Vitamin B12 deficiency in newborn, in most cases, results from a maternal deficiency. Maternal causes of infant deficiency can be divided into deficient maternal diet or maternal pernicious anemia in a breastfed infant because infant formulas are supplemented with Vitamin B12 ]10[. In view of maternal diet serum Vitamin B₁₂ concentrations decrease during pregnancy more than can be accounted for by hemodilution. There is some evidence of increased Vitamin B12 absorption during pregnancy, with newly absorbed Vitamin B12 being more important to placental transport than maternal liver stores ]11[.

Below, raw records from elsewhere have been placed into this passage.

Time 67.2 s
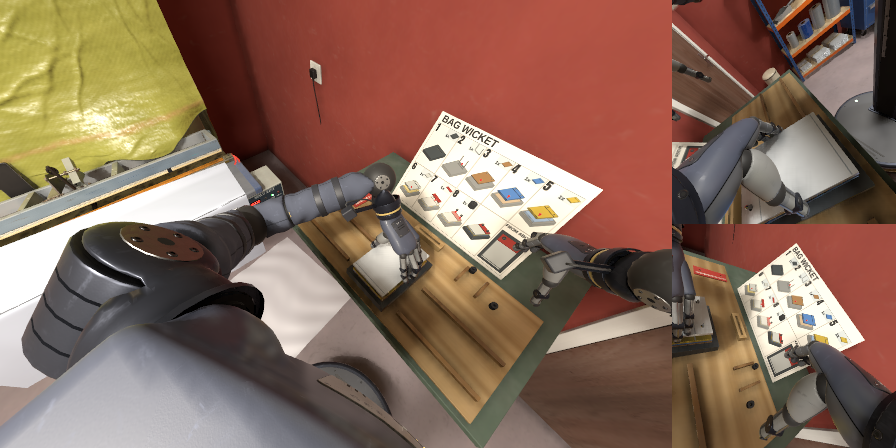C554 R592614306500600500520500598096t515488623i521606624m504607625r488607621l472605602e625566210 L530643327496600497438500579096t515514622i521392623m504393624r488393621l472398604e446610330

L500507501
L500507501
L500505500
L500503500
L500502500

There is a positive relation between maternal and breast-fed infant. Vitamin B12 deficiency linked to low Vitamin B₁₂ levels in breast milk. According to a study by Specker and colleagues 1990 [12], Vitamin B₁₂ milk concentrations less than 360 pmol/L, approximately corresponding to a maternal serum Vitamin B₁₂ of less than 300 pmol/L could result in an infant who is biochemically deficient in Vitamin B12. So that low Vitamin B12 uptake may cause “not-enough breast milk-jaundice” that may occur when the baby does not drink enough breast milk.

A careful review of available medical literature did yield rare previous reports of severe Vitamin B12 deficiency presenting with isolated indirect hyperbilirubinemia without concomitant significant hematologic or neurologic involvement. There are case reports of infant Vitamin B12 deficiency being diagnosed on newborn screening. Dasari et al, 2012]4[ reported a 41-year-old Asian-Indian male who presented with recurrent episodes of jaundice since Vitamin B12 deficiency.

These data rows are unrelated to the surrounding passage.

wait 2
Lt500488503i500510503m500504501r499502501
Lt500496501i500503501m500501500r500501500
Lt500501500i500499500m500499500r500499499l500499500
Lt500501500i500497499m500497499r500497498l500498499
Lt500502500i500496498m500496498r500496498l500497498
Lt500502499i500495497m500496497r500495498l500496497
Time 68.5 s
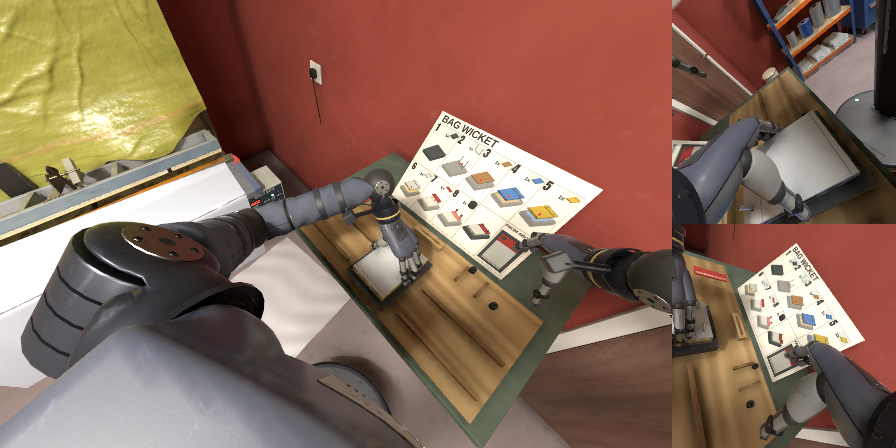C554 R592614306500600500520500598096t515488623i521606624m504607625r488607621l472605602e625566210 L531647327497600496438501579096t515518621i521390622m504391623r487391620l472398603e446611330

It has been shown that neonatal jaundice shows statistically significant association with MTHFR 677T (Methylene Tetra Hydro Folate Reductase) (homocysteine metabolism gene) mutation which result elevated homocysteine. Hypomethylation due to MTHFR 677T and folate deficiency, which are independent risk factors could also be a factor leading to predisposition for NNH. So that the role of Vitamin B12 in MTHFR 677T mutation related neonatal jaundice need to be functionally established   in future prospective studies.

According to the results of this study we can recommend that: Level of serum vitamin B12 should be measured in all cases of indirect hyperbilirubinemia. Serum vitamin B12 should be measured in mothers of jaundiced neonates to assess the impact of maternal vitamin B12 deficiency on both neonatal vitamin B12 and TSB. Lastly, further studies should be done to investigate the benefits of vitamin B12 supplementation in neonates with hyperbilirubinemia.

Conclusion

We could conclude that serum levels of vitamin B12 were lower in jaundiced full term neonates than that of normal healthy neonates.